CONSOLIDATION + VENETOCLAX: Patients receive venetoclax PO or NG QD, cyclophosphamide IV
over 30-60 minutes on days 1 and 29, cytarabine SC QD or IV over 15-30 minutes on days
1-4, 8-11, 29-32, and 36-39, mercaptopurine PO or NG QD on days 1-14 and 29-42, and
intrathecal therapy IT on day 29. Patients who are MRD >= 0.01% at the end of
consolidation therapy (day 56) discontinue protocol therapy. All other patients proceed
directly to MARMA the next day or when peripheral counts recover to ANC >= 750/uL and
platelets >= 75,000/uL.
MARMA: Patients receive mercaptopurine PO or NG QD on days 1-14, high dose methotrexate
IV over 24 hours on days 1 and 8, leucovorin PO, NG, or IV on days 3-4 and 10-11,
intrathecal therapy IT on days 1 and 8, high dose cytarabine IV over 3 hours on days
22-23 and 29-30, and recombinant crisantaspase IM or crisantaspase IM or IV over 1-2
hours on days 23 and 30. At the end of MARMA (day 49), all patients proceed directly to
blinatumomab block 2 the next day or when peripheral counts recover to ANC >= 500/uL and
platelets >= 50,000/uL.
BLINATUMOMAB BLOCK 2: Patients receive blinatumomab IV on days 1-28 and intrathecal
therapy IT on days 1 and 15. At the end of blinatumomab block 2 (day 35), all patients
proceed directly to delayed intensification the next day or when peripheral counts
recover to ANC >= 750/uL and platelets >= 75,000/uL.

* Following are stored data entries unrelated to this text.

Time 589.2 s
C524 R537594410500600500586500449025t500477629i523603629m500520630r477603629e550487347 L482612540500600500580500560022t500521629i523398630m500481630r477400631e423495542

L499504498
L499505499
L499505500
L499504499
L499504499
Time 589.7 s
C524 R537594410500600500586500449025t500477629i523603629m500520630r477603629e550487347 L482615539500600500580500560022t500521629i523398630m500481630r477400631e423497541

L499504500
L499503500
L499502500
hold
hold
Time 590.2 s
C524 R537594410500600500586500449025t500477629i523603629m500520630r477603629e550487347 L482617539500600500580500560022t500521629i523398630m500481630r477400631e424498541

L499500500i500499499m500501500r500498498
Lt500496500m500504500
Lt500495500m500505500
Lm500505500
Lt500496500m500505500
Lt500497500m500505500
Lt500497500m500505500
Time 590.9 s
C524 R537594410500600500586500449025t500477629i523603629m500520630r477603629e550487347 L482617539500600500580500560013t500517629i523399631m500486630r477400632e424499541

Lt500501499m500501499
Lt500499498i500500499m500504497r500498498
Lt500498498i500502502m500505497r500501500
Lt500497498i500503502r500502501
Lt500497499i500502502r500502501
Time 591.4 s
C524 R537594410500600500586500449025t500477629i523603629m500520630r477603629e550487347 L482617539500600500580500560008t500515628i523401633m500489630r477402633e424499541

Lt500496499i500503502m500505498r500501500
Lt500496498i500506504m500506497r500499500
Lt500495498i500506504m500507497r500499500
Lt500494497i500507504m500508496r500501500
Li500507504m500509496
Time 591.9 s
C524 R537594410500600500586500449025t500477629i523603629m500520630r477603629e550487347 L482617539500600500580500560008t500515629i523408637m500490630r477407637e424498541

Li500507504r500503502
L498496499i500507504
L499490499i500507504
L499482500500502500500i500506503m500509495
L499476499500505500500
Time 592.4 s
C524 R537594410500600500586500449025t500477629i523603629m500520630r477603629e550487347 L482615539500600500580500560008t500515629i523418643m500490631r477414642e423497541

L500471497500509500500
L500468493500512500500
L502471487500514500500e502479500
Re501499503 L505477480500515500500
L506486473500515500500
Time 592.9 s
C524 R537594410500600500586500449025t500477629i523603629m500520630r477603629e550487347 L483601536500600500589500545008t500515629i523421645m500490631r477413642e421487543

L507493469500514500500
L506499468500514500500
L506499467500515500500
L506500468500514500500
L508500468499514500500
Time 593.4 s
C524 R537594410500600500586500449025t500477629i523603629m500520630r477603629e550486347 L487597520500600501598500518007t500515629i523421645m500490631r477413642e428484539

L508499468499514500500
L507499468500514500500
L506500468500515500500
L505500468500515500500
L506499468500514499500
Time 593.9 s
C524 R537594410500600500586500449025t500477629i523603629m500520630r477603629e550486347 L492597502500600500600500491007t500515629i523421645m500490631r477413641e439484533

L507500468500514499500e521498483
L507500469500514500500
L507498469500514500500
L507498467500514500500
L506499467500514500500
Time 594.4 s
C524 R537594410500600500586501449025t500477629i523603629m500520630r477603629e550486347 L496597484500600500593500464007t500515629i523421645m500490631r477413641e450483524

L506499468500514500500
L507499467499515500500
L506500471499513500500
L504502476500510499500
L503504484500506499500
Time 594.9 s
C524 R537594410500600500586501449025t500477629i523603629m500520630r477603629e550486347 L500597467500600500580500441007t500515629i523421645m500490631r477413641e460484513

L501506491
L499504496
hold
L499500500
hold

DELAYED INTENSIFICATION: Patients receive pegaspargase IM or IV over 2 hours or
calaspargase pegol IV over 1-2 hours on day 1, dexamethasone PO, NG, or IV TID on days
1-21, thioguanine PO or NG on days 1-28 and 36-49, vincristine IV on days 1, 8, 15, and
22, daunorubicin IV over 1-15 minutes on days 1, 8, 15, and 22, cytarabine SC or IV over
15-30 minutes on days 2-5, 9-12, 16-19, 23-26, 37-40, and 44-47, cyclophosphamide IV over
15-30 minutes on days 36 and 50, and intrathecal therapy IT on days 1 and 15. At the end
of delayed intensification (day 63), all patients proceed directly to maintenance the
next day or when peripheral counts recover to ANC >= 500/uL and platelets >= 50,000/uL.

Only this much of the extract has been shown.